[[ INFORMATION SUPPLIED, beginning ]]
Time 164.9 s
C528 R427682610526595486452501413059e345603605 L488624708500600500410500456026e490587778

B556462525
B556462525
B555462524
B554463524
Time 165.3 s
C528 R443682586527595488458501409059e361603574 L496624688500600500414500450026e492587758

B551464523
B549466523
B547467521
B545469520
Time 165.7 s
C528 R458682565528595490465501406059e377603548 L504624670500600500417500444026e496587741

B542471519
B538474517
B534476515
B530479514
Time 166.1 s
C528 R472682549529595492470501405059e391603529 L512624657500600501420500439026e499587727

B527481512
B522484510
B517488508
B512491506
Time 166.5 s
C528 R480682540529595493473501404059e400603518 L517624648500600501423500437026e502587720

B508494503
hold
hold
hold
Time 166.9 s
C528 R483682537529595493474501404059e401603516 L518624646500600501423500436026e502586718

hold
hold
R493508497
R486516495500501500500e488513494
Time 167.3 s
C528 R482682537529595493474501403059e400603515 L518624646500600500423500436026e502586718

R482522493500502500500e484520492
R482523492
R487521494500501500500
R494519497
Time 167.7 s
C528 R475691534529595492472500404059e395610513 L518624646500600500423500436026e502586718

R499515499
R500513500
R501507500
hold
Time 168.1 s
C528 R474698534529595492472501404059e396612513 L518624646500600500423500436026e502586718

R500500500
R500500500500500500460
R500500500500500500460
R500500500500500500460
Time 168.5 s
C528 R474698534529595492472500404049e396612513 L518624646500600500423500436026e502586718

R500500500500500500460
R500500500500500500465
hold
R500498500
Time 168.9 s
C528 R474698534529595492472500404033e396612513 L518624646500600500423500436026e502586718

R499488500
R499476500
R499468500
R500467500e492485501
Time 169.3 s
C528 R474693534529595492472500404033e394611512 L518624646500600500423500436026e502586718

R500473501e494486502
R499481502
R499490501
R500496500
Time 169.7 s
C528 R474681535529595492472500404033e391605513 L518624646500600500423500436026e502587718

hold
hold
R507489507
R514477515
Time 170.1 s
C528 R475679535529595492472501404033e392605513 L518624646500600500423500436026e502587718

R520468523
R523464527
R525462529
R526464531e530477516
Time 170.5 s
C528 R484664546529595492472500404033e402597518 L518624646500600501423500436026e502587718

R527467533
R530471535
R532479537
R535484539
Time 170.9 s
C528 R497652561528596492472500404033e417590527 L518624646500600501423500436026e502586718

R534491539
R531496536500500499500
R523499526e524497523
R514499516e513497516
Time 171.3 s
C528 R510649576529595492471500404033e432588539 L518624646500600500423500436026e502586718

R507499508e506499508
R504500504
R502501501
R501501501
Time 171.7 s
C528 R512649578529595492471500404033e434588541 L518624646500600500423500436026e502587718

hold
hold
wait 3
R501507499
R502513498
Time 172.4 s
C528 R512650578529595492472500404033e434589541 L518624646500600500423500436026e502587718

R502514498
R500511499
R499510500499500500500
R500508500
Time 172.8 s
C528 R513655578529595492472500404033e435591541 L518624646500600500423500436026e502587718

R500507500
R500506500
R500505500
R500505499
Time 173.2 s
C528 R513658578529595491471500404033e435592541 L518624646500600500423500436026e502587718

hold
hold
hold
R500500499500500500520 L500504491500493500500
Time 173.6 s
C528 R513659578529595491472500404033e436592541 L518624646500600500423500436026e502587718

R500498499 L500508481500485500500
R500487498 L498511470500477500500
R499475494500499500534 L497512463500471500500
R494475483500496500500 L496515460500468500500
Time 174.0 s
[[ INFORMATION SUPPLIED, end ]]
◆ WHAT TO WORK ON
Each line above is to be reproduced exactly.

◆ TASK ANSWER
Time 164.9 s
C528 R427682610526595486452501413059e345603605 L488624708500600500410500456026e490587778

B556462525
B556462525
B555462524
B554463524
Time 165.3 s
C528 R443682586527595488458501409059e361603574 L496624688500600500414500450026e492587758

B551464523
B549466523
B547467521
B545469520
Time 165.7 s
C528 R458682565528595490465501406059e377603548 L504624670500600500417500444026e496587741

B542471519
B538474517
B534476515
B530479514
Time 166.1 s
C528 R472682549529595492470501405059e391603529 L512624657500600501420500439026e499587727

B527481512
B522484510
B517488508
B512491506
Time 166.5 s
C528 R480682540529595493473501404059e400603518 L517624648500600501423500437026e502587720

B508494503
hold
hold
hold
Time 166.9 s
C528 R483682537529595493474501404059e401603516 L518624646500600501423500436026e502586718

hold
hold
R493508497
R486516495500501500500e488513494
Time 167.3 s
C528 R482682537529595493474501403059e400603515 L518624646500600500423500436026e502586718

R482522493500502500500e484520492
R482523492
R487521494500501500500
R494519497
Time 167.7 s
C528 R475691534529595492472500404059e395610513 L518624646500600500423500436026e502586718

R499515499
R500513500
R501507500
hold
Time 168.1 s
C528 R474698534529595492472501404059e396612513 L518624646500600500423500436026e502586718

R500500500
R500500500500500500460
R500500500500500500460
R500500500500500500460
Time 168.5 s
C528 R474698534529595492472500404049e396612513 L518624646500600500423500436026e502586718

R500500500500500500460
R500500500500500500465
hold
R500498500
Time 168.9 s
C528 R474698534529595492472500404033e396612513 L518624646500600500423500436026e502586718

R499488500
R499476500
R499468500
R500467500e492485501
Time 169.3 s
C528 R474693534529595492472500404033e394611512 L518624646500600500423500436026e502586718

R500473501e494486502
R499481502
R499490501
R500496500
Time 169.7 s
C528 R474681535529595492472500404033e391605513 L518624646500600500423500436026e502587718

hold
hold
R507489507
R514477515
Time 170.1 s
C528 R475679535529595492472501404033e392605513 L518624646500600500423500436026e502587718

R520468523
R523464527
R525462529
R526464531e530477516
Time 170.5 s
C528 R484664546529595492472500404033e402597518 L518624646500600501423500436026e502587718

R527467533
R530471535
R532479537
R535484539
Time 170.9 s
C528 R497652561528596492472500404033e417590527 L518624646500600501423500436026e502586718

R534491539
R531496536500500499500
R523499526e524497523
R514499516e513497516
Time 171.3 s
C528 R510649576529595492471500404033e432588539 L518624646500600500423500436026e502586718

R507499508e506499508
R504500504
R502501501
R501501501
Time 171.7 s
C528 R512649578529595492471500404033e434588541 L518624646500600500423500436026e502587718

hold
hold
wait 3
R501507499
R502513498
Time 172.4 s
C528 R512650578529595492472500404033e434589541 L518624646500600500423500436026e502587718

R502514498
R500511499
R499510500499500500500
R500508500
Time 172.8 s
C528 R513655578529595492472500404033e435591541 L518624646500600500423500436026e502587718

R500507500
R500506500
R500505500
R500505499
Time 173.2 s
C528 R513658578529595491471500404033e435592541 L518624646500600500423500436026e502587718

hold
hold
hold
R500500499500500500520 L500504491500493500500
Time 173.6 s
C528 R513659578529595491472500404033e436592541 L518624646500600500423500436026e502587718

R500498499 L500508481500485500500
R500487498 L498511470500477500500
R499475494500499500534 L497512463500471500500
R494475483500496500500 L496515460500468500500
Time 174.0 s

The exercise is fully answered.